Hingga akhirnya kejadian malam itu sangatlah berkesan, dan membuat hari-hariku menjadi penuh warna. Andi apakah aku jatuh cinta kepadamu? pertanyaan itu sering kali muncul dalam hatiku, karena aku merasa sedih bila kamu tidak datang, dan aku merasa bahagia bila kamu ada di sampingku, aku ingin sekali memberikan cinta, kasih dan sayangku untuk Andi, tidak ada yang bisa kutawarkan lebih dari itu. Tapi selama aku masih mampu melakukannya aku akan melakukan apapun juga asal bisa membuat Andi merasa bahagia, tapi aku sadar dan harus menjaga perasaan emosiku, kalau aku tidak mungkin mendapatkan cinta dari Andi, karena aku bukanlah orang yang seperti Andi harapkan. Sering kali bila malam kelam menyelimuti bumi, aku berbisik di kesunyian malam dan berharap Andi mendengarkan ucapanku itu, “Andi.. meskipun kamu tidak mungkin aku miliki tapi aku akan berdoa demi kebahagianmu, dan bila suatu saat kau terluka karena tusukan cinta, datanglah kau padaku, maka akan kurawat lukamu, meski pun setelah sembuh kau akan pergi jauh dariku menuju pantai utara di mana cita-citamu kau tancapkan di sana, hanya doa dan tatapan mata sedih yang bisa mengiringi kepergianmu dalam meraih cita dan cinta abadi.”
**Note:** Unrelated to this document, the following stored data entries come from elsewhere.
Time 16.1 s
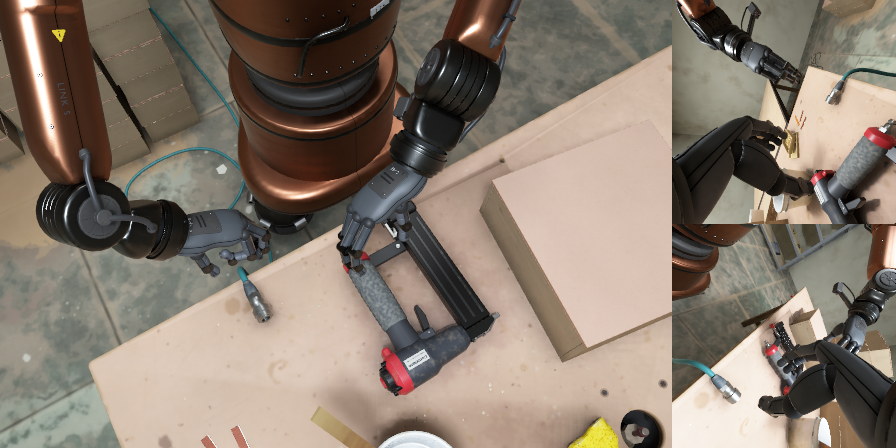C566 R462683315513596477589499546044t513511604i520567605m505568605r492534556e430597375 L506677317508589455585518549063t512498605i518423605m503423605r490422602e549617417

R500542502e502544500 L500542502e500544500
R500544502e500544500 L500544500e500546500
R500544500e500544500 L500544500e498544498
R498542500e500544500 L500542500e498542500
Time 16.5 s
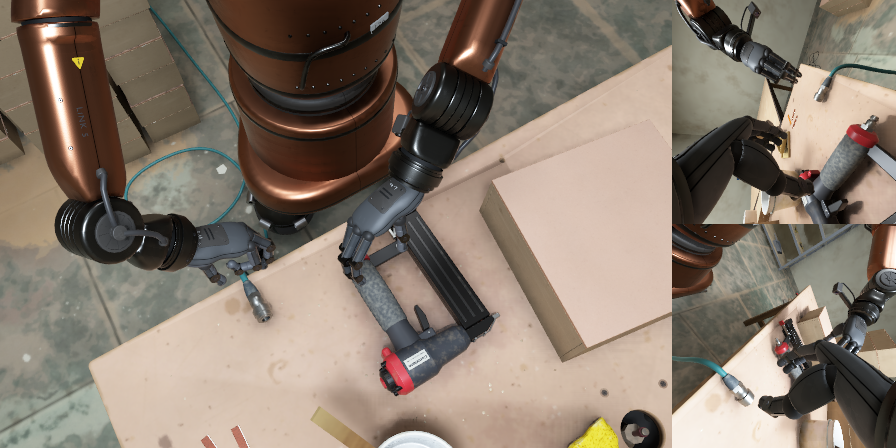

Kemudian kupejamkan mata sampai aku tertidur bagai masa itu ketika aku tidur dalam pelukan Andi, dan berharap besok pagi Andi datang membangunkanku dengan ciuman hangatnya dan membelairambutku dengan tangan halusnya sambil berbisik, “Selamat pagi.. Harry!”
Cerita ini untuk Andi, yang dikarang berdasarkan kejadian yang pernah kami alami tempo itu, waktu kami masih bersama, meskipun sampai sekarang aku menyimpan cinta yang dalam bersamanya dan tidak pernah kuucapkan padanya, tapi aku sangat berharap dengan menunjukkan bahasa kasihku, itu lebih penting dari pada kata cinta yang pada prakteknya tidak sesuai dengan makna cinta itu sendiri. Salam manis buat Andi. From “VALENTINE’S BOY”, Harry.